Here is what I whould try in this situation to be able to use index:
WHERE P.PH1 > 0
There is no need to switch to the char types.
Let us know what will happen at the end.
January 6, 2003 at 6:03 pm
Thanks for the help from each of you. mromm seems to be on the right track about indexes - DBCC DEFRAG, sp_udatestats and DBCC updateusage had no effect on the query (but I think that stale indexes will be a problem in the future, so I appreciate your direction on this, antares686!).
Your clues on eliminating NOT constructs were helpful as well as your alerts about the cost of functions in the WHERE clause.
Hoever, subsequent to my posting and your kind replies, the query hung again, despite the syntax
WHERE SUBSTRING(P.PH1,1,1) IN ('1','2','3','4','5','6','7','8','9')
I finally postulated that I was running into an index size and complexity problem. Here's the complete code for the query:
INSERT MOAT_Component
(MxC_Price,
MxC_Type,
MxC_Qty,
MxC_ProcessDate,
MxC_HasReturnEnvelope,
MxC_PrinterPlexType,
MxC_Trailer,
TSP_ID,
MxC_LoadDate,
CL_ID)
SELECT DISTINCT
CASE
WHEN (M.M_PostageRateType = '1' AND
M.M_Trailer = 'N') THEN MAX(TSP.TSP_DomesticPostageRate)
WHEN (M.M_PostageRateType = '2' AND
M.M_Trailer = 'N') THEN MAX(TSP.TSP_MexCanPostageRate)
WHEN (M.M_PostageRateType = '3' AND
M.M_Trailer = 'N') THEN MAX(TSP.TSP_OffContPostageRate)
WHEN (M.M_PostageRateType = '1' AND
M.M_Trailer = 'Y') THEN MAX(TSP.TSP_DomesticPostageRate) +
MAX(TSP.TSP_TrailerSurcharge)
WHEN (M.M_PostageRateType = '2' AND
M.M_Trailer = 'Y') THEN MAX(TSP.TSP_MexCanPostageRate) +
MAX(TSP.TSP_TrailerSurcharge)
WHEN (M.M_PostageRateType = '3' AND
M.M_Trailer = 'Y') THEN MAX(TSP.TSP_OffContPostageRate) +
MAX(TSP.TSP_TrailerSurcharge)
END,
CASE
WHEN M.M_PostageRateType = '1' THEN 'P' --
Domestic
WHEN M.M_PostageRateType = '2' THEN 'M' --
Continental (Mexico/Canada)
WHEN M.M_PostageRateType = '3' THEN 'O' --
Off-Continent
END,
COUNT(P.CID),
@EarliestDate,
M.M_HasReturnEnvelope,
M.M_PrinterPlexType,
M.M_Trailer,
TSP.TSP_ID,
GETDATE(),
M.CL_ID
FROM PACLOADER P INNER JOIN MOAT M ON ((P.CID = M.M_CID) AND
(M.M_RecordID = p.RID) AND (M.M_ProcessDate = @EarliestDate) )
INNER JOIN WorkTransSpec TSP ON
(TSP.CL_ID = M.CL_ID AND TSP.TSP_Name = P.Ltr AND TSP.PG_ID = M.PG_ID)

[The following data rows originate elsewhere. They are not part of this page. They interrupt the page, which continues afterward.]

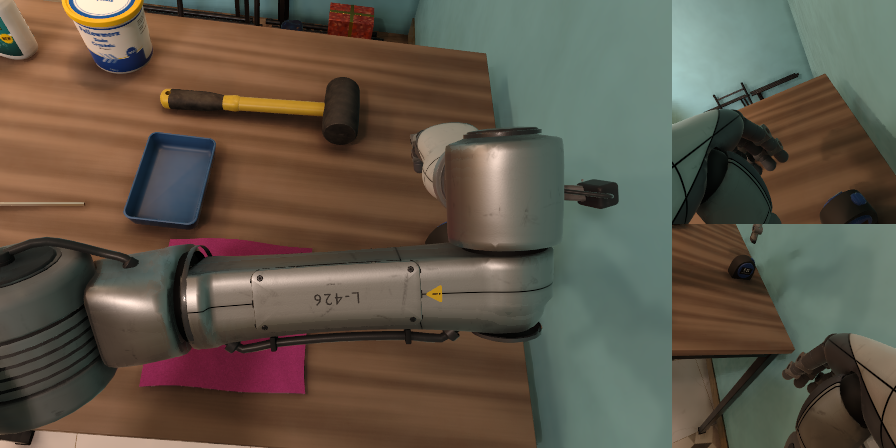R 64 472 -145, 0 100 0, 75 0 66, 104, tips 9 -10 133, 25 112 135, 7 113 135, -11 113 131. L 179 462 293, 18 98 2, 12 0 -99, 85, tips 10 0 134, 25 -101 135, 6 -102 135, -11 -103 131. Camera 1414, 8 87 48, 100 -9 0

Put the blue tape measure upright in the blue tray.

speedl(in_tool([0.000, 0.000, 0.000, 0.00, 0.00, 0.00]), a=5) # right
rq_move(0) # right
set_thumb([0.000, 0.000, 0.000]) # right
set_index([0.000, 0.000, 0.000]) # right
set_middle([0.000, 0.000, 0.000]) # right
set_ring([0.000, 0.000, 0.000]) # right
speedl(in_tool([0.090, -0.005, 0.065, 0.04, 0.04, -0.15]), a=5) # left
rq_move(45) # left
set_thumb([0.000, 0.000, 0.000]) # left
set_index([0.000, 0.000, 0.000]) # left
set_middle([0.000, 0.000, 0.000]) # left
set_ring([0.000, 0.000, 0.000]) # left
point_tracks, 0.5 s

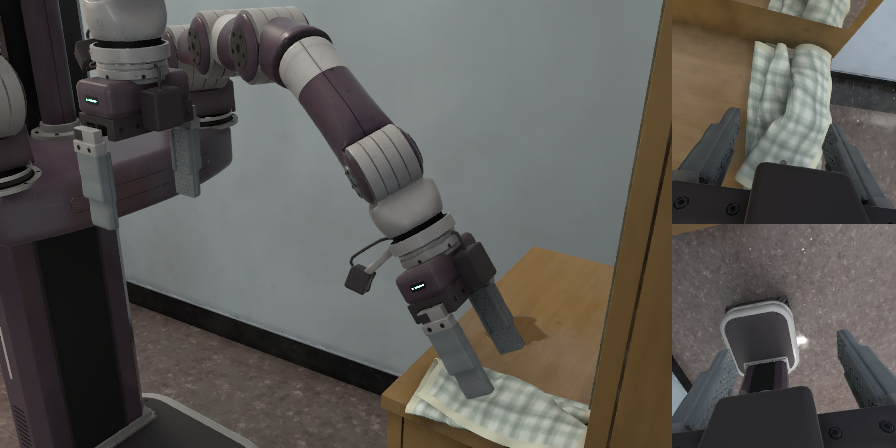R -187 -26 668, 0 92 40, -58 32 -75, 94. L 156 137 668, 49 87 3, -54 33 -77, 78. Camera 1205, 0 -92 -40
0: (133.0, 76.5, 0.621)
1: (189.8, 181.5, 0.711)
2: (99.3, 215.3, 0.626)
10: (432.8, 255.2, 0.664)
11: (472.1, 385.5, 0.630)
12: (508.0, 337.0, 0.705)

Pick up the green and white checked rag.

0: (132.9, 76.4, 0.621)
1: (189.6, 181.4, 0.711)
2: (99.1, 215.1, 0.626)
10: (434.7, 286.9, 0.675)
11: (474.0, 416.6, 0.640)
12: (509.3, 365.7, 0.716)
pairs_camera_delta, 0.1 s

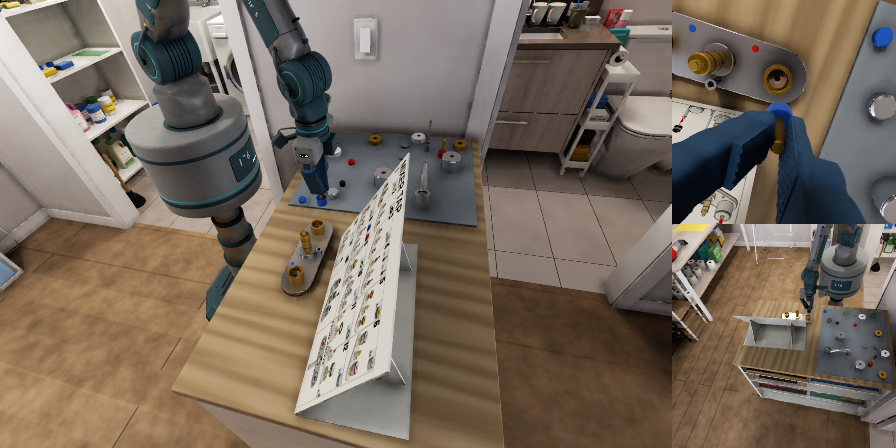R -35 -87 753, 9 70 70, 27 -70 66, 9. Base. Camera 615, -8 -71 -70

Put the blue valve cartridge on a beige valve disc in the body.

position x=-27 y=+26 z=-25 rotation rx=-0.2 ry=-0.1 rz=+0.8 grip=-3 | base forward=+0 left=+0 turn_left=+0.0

WHERE (M.M_PricingCode = 'Y') AND
(M.M_RecordType IN ('TrHd','LL','TJ','JL')) AND
(M.M_ServiceLevel IN ('0','1','2','3','4','5')) AND
(P.Prt > '0')
GROUP BY M.CL_ID, M.M_PostageRateType, M.M_Trailer,
M.M_HasReturnEnvelope, M.M_PrinterPlexType, TSP.TSP_ID
The MOAT table is about 15 million rows and growing by about 300,000 records per day. I then use the above query to post records to MOAT_Component. M_ID is an identity column. I decided to change M_ID to a non-identity column and implement an identically structured WorkMOAT table with M_ID as the identity field. I do MAX(MID) on MOAT before the load, add 1 to it and reset the seed on WorkMOAT. I then load to WorkMOAT and use it (only 300,000 records) instead of MOAT to do the complex joins above. I finally INSERT WorkMOAT into MOAT.

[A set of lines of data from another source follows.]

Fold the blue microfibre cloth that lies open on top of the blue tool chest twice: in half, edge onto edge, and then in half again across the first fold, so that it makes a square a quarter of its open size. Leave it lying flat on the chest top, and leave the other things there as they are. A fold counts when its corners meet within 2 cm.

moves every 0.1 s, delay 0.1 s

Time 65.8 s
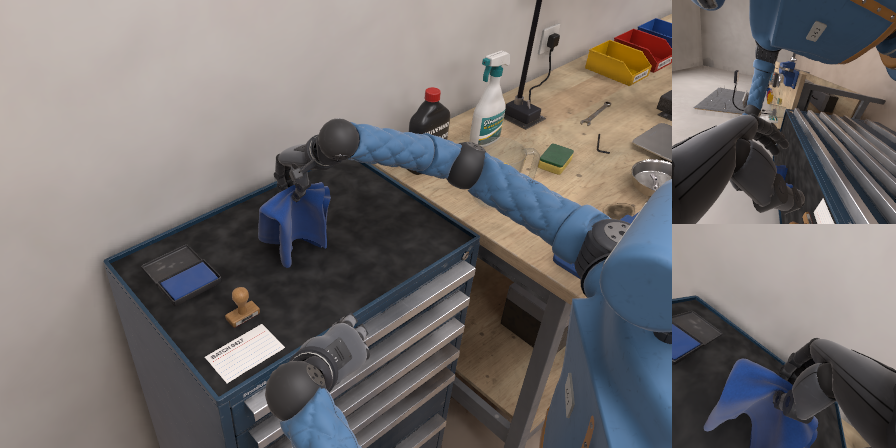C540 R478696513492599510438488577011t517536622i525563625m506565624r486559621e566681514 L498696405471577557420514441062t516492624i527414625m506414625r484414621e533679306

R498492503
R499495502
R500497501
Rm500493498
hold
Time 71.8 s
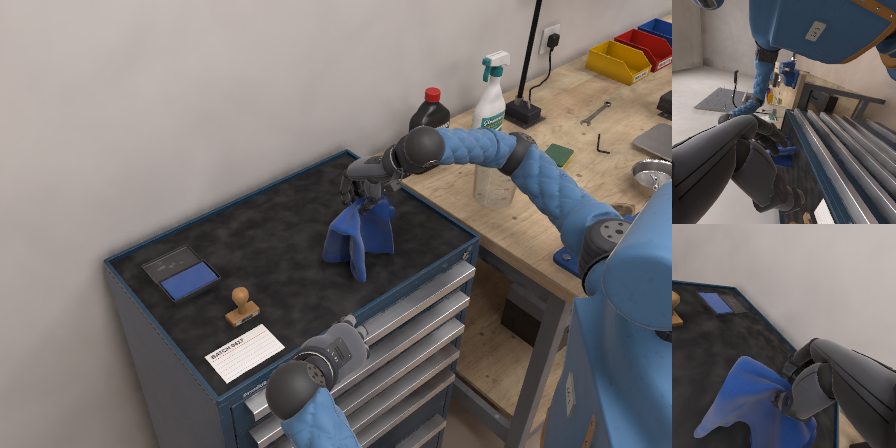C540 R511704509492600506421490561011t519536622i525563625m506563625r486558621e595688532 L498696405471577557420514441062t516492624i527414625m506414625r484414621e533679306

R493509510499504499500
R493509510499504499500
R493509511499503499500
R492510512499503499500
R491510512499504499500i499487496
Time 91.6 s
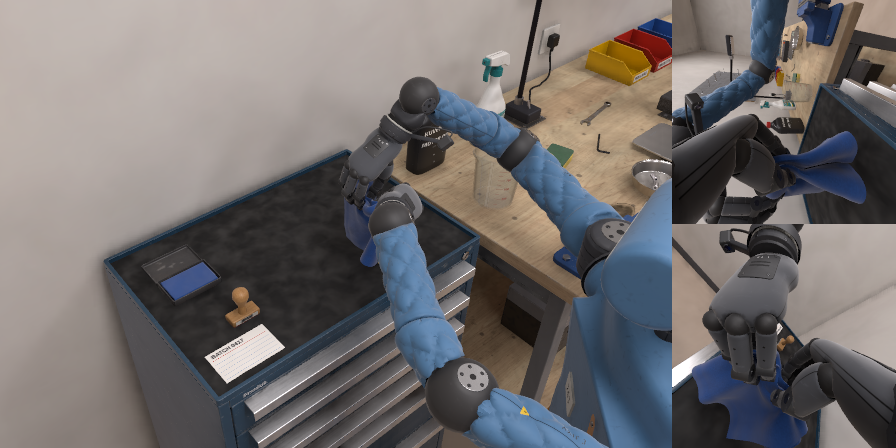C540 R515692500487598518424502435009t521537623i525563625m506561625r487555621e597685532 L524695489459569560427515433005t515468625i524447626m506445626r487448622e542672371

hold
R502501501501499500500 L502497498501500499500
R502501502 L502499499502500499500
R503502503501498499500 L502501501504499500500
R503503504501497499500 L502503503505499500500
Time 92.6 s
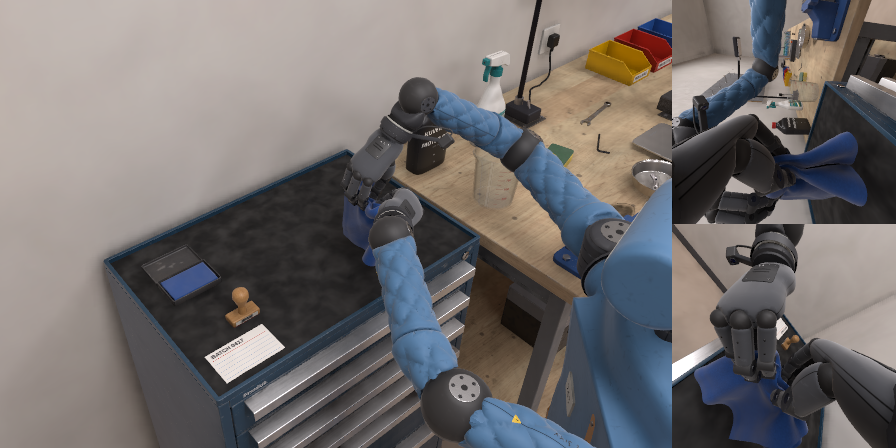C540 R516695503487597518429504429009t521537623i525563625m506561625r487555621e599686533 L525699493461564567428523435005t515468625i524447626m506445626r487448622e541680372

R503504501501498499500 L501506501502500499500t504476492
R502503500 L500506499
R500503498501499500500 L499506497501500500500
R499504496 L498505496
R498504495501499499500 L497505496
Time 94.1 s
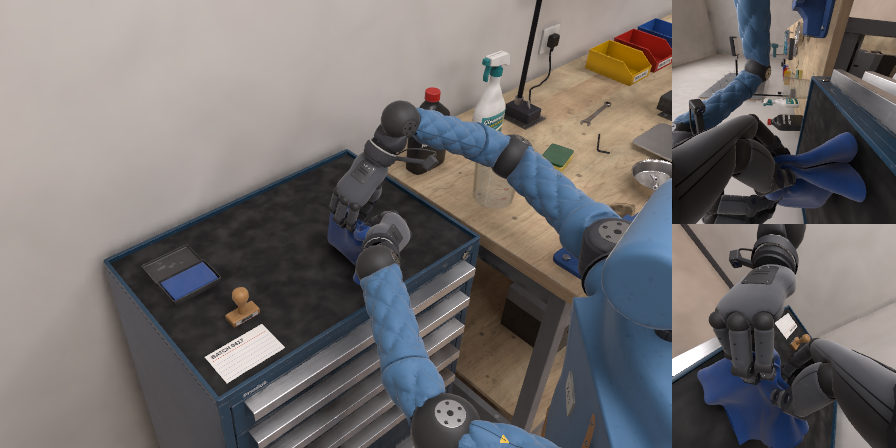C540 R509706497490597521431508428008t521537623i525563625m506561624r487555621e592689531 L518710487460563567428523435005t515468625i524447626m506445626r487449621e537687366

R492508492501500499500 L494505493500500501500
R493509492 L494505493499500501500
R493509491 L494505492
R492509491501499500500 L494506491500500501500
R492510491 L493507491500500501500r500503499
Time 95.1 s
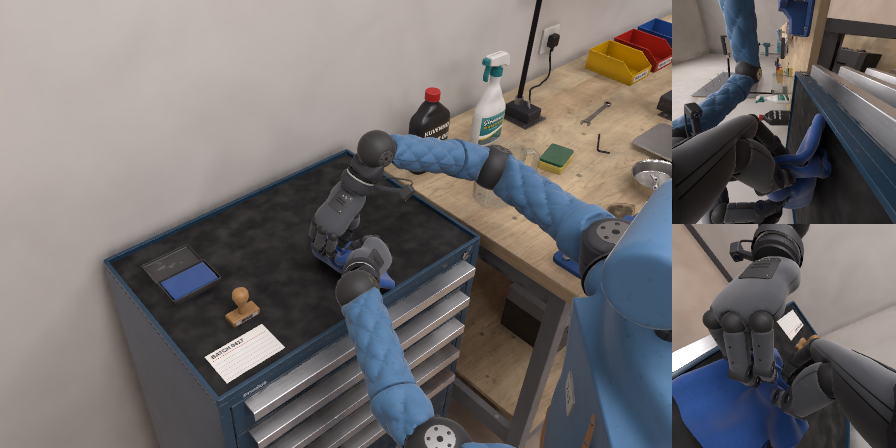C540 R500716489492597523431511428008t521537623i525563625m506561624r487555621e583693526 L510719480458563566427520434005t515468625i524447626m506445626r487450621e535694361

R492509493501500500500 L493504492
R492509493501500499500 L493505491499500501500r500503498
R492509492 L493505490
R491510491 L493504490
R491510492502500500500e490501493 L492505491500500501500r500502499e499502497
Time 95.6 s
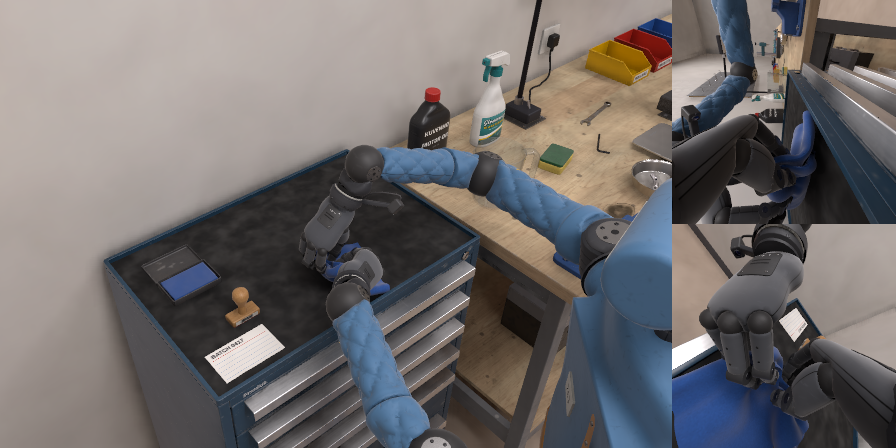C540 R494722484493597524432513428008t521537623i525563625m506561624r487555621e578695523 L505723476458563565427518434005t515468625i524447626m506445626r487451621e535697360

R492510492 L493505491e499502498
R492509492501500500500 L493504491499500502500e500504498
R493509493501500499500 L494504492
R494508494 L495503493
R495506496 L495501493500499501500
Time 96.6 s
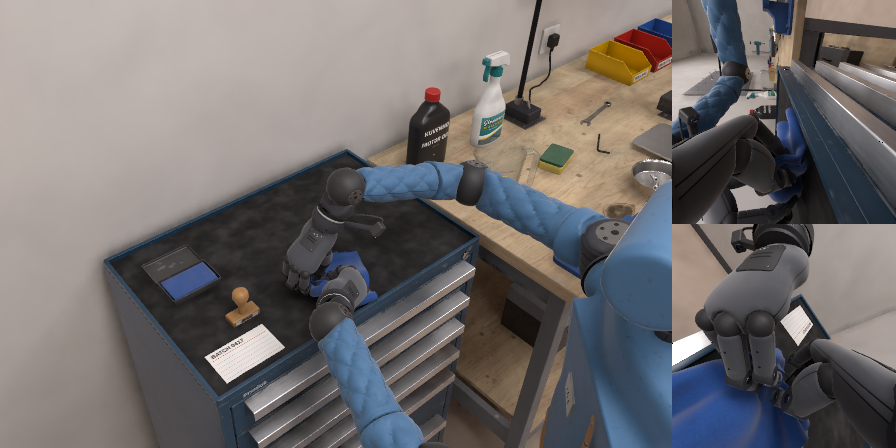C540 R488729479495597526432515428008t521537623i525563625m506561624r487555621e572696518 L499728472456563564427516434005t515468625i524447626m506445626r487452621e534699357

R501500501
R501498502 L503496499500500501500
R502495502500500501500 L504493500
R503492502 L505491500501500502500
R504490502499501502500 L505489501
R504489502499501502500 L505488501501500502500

Result: The entire load (there are many more pieces)runs quickly and predictably. I assume that my hypothesis about index size is correct, but if you have any other explanations, I'm all ears.
January 6, 2003 at 9:16 pm
1) Migrate all the where clauses into the ON part of the statement if possible. Move the m.(MOAT) to be the first table in the FROM and make the M.M_ProcessDate = @EarliestDate the first in the ON part. Presumably there is a covering date index.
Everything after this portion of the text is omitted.